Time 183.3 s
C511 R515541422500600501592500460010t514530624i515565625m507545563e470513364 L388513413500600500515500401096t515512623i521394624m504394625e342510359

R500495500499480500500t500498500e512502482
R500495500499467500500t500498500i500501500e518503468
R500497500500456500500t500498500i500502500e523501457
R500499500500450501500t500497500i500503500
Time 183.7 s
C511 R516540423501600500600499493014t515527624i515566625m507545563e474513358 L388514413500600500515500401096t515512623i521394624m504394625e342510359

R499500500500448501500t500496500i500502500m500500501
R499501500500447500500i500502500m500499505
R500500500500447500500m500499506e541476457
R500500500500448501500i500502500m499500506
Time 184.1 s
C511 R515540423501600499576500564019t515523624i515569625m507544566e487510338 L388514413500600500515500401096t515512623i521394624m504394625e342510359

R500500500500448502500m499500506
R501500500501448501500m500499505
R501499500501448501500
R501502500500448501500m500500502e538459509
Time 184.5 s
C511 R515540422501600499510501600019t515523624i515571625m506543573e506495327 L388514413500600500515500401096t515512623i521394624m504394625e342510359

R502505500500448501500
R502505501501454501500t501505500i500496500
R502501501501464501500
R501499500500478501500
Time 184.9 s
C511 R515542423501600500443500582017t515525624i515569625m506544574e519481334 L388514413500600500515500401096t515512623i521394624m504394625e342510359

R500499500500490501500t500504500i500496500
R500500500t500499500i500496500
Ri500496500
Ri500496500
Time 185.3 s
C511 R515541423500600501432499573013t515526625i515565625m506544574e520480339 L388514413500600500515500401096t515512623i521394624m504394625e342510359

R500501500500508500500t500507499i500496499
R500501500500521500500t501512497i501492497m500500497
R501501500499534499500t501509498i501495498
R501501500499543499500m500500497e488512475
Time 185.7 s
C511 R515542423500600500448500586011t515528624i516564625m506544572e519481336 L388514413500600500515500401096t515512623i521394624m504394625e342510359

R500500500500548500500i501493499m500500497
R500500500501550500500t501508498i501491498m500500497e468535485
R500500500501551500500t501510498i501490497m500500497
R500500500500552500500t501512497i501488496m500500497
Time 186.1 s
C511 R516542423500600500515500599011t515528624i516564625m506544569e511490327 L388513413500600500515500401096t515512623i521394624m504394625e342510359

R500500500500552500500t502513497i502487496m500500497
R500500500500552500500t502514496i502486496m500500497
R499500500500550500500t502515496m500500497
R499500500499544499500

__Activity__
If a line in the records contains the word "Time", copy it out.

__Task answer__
Time 183.3 s
Time 183.7 s
Time 184.1 s
Time 184.5 s
Time 184.9 s
Time 185.3 s
Time 185.7 s
Time 186.1 s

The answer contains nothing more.